上半身裸のまま二人の下へ向かおうとしたが、ババアがこちらを凝視していたのでTシャツを着ることにする。あ、今舌打ちしやがった。
まずはリアの髪を乾かし、いつものツインテールではなく首元で軽く二つにまとめてやる。これから帰って寝るだけだし、これでいいだろう。
アズの背中にかかる程度の長さの髪は、綺麗に梳いて首の下辺りで一まとめにする。意外と癖っ毛だから、しっかり梳いてやらないと直ぐに跳ねるんだよな。
「手馴れたもんですな」
ジャ○プを片手にヘルフリッツが話しかけてくる。
「まあな」
二人とも地がいいから、どんな髪型でもしっかり決まるんだけどな。
二人の髪も終わったので、荷物をまとめて銭湯を後にする。一足先にヘルフリッツは外に出て煙草を吸っていたようだ。
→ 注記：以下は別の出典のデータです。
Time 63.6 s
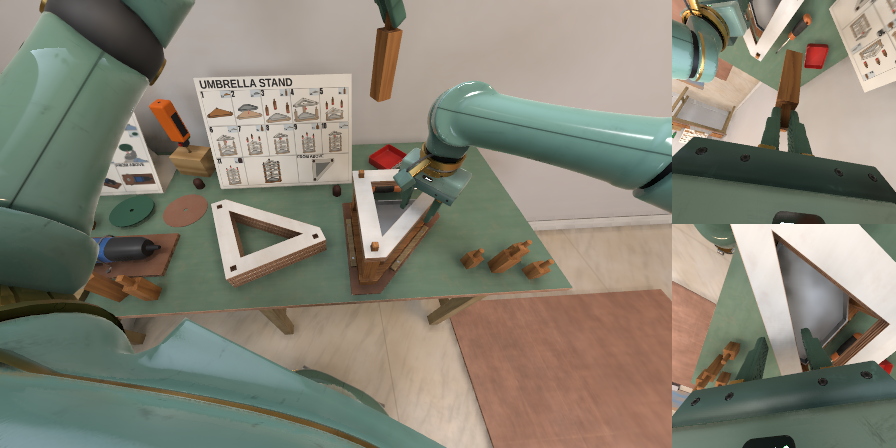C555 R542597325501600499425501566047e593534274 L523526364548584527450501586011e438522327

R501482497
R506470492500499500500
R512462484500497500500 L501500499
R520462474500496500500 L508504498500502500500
空には満点の星が広がっている。こうしてみるとやっぱ田舎な感じがするな。一応東京都なんだけどな、ここ。
なんかヘルフリッツを見てたら俺も吸いたくなってきたな。
「なあ、一本貰っていいか?」
「別にかまいませんぞ。ソーイチロー殿も煙草を嗜むのですな」
「まあ、昔ちょっとな。今はほとんど吸わないけど」
ヘルフリッツがポケットから取り出した、白地に赤い丸の箱から一本取り出し、ライターも借りて火をつける。
「あ、ソー兄ぃ煙草吸ってやんの」
「たまにはな」
意外にも、リアとアズは煙草に嫌悪感は抱かないタイプのようで、そのまま喫煙所で少し駄弁る。
空には満点の星空。やっぱり田舎なんだよなあ。一応東京都なんだけどな、ここ。
しばし空を眺めながら、久しぶりの煙草を楽しむ。リアとアズはコンビニにアイスを買いに行った。この寒いのによく食べる。
ヘルフリッツと二人で無言の時間が続く。煙草の煙がぷかりと浮かんでは宙に消える。
「月が綺麗ですな」
「お前それ分かってて言ってるだろ」
昨日投稿しようと思ってたのですが間に合わず、一日遅れのお風呂回です。
お風呂回といいつつおっさんと主人公が駄弁るだけの回。誰得といわれても仕方ないですね。